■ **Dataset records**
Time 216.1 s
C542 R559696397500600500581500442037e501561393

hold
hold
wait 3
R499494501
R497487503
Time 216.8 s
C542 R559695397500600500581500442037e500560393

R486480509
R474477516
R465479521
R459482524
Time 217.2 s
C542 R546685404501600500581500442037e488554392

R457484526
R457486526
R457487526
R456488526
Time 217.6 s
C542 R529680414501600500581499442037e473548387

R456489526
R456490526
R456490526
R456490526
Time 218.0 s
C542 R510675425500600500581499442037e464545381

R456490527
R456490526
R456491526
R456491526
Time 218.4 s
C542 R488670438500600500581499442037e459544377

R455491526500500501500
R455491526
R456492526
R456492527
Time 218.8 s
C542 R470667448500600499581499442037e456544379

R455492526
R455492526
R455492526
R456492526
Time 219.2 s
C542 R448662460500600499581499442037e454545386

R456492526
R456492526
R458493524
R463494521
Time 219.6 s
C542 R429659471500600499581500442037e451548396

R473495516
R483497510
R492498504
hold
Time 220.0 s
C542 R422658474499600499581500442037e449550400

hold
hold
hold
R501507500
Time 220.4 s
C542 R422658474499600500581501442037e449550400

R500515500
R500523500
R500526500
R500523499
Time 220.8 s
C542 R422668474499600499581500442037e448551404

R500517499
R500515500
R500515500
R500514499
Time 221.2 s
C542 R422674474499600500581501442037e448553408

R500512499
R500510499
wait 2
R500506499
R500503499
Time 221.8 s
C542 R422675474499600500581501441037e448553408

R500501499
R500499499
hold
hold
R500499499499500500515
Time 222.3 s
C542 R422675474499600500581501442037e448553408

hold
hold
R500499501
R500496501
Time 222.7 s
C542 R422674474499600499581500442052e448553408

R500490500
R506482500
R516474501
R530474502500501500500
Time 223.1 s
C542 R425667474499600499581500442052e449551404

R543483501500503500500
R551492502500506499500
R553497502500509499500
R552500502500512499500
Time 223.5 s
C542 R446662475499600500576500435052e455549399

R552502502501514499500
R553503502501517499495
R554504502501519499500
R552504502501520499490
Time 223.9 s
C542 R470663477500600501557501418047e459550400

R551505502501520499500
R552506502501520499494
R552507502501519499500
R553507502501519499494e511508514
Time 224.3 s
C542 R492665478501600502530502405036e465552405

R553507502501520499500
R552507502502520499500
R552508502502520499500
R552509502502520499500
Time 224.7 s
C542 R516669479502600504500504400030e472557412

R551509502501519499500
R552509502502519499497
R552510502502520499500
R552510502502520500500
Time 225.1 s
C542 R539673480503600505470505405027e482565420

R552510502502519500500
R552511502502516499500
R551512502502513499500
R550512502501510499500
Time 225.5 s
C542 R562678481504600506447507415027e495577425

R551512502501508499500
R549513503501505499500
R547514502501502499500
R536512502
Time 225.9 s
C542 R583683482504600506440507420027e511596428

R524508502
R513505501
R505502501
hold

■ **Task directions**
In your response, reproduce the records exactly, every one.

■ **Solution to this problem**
Time 216.1 s
C542 R559696397500600500581500442037e501561393

hold
hold
wait 3
R499494501
R497487503
Time 216.8 s
C542 R559695397500600500581500442037e500560393

R486480509
R474477516
R465479521
R459482524
Time 217.2 s
C542 R546685404501600500581500442037e488554392

R457484526
R457486526
R457487526
R456488526
Time 217.6 s
C542 R529680414501600500581499442037e473548387

R456489526
R456490526
R456490526
R456490526
Time 218.0 s
C542 R510675425500600500581499442037e464545381

R456490527
R456490526
R456491526
R456491526
Time 218.4 s
C542 R488670438500600500581499442037e459544377

R455491526500500501500
R455491526
R456492526
R456492527
Time 218.8 s
C542 R470667448500600499581499442037e456544379

R455492526
R455492526
R455492526
R456492526
Time 219.2 s
C542 R448662460500600499581499442037e454545386

R456492526
R456492526
R458493524
R463494521
Time 219.6 s
C542 R429659471500600499581500442037e451548396

R473495516
R483497510
R492498504
hold
Time 220.0 s
C542 R422658474499600499581500442037e449550400

hold
hold
hold
R501507500
Time 220.4 s
C542 R422658474499600500581501442037e449550400

R500515500
R500523500
R500526500
R500523499
Time 220.8 s
C542 R422668474499600499581500442037e448551404

R500517499
R500515500
R500515500
R500514499
Time 221.2 s
C542 R422674474499600500581501442037e448553408

R500512499
R500510499
wait 2
R500506499
R500503499
Time 221.8 s
C542 R422675474499600500581501441037e448553408

R500501499
R500499499
hold
hold
R500499499499500500515
Time 222.3 s
C542 R422675474499600500581501442037e448553408

hold
hold
R500499501
R500496501
Time 222.7 s
C542 R422674474499600499581500442052e448553408

R500490500
R506482500
R516474501
R530474502500501500500
Time 223.1 s
C542 R425667474499600499581500442052e449551404

R543483501500503500500
R551492502500506499500
R553497502500509499500
R552500502500512499500
Time 223.5 s
C542 R446662475499600500576500435052e455549399

R552502502501514499500
R553503502501517499495
R554504502501519499500
R552504502501520499490
Time 223.9 s
C542 R470663477500600501557501418047e459550400

R551505502501520499500
R552506502501520499494
R552507502501519499500
R553507502501519499494e511508514
Time 224.3 s
C542 R492665478501600502530502405036e465552405

R553507502501520499500
R552507502502520499500
R552508502502520499500
R552509502502520499500
Time 224.7 s
C542 R516669479502600504500504400030e472557412

R551509502501519499500
R552509502502519499497
R552510502502520499500
R552510502502520500500
Time 225.1 s
C542 R539673480503600505470505405027e482565420

R552510502502519500500
R552511502502516499500
R551512502502513499500
R550512502501510499500
Time 225.5 s
C542 R562678481504600506447507415027e495577425

R551512502501508499500
R549513503501505499500
R547514502501502499500
R536512502
Time 225.9 s
C542 R583683482504600506440507420027e511596428

R524508502
R513505501
R505502501
hold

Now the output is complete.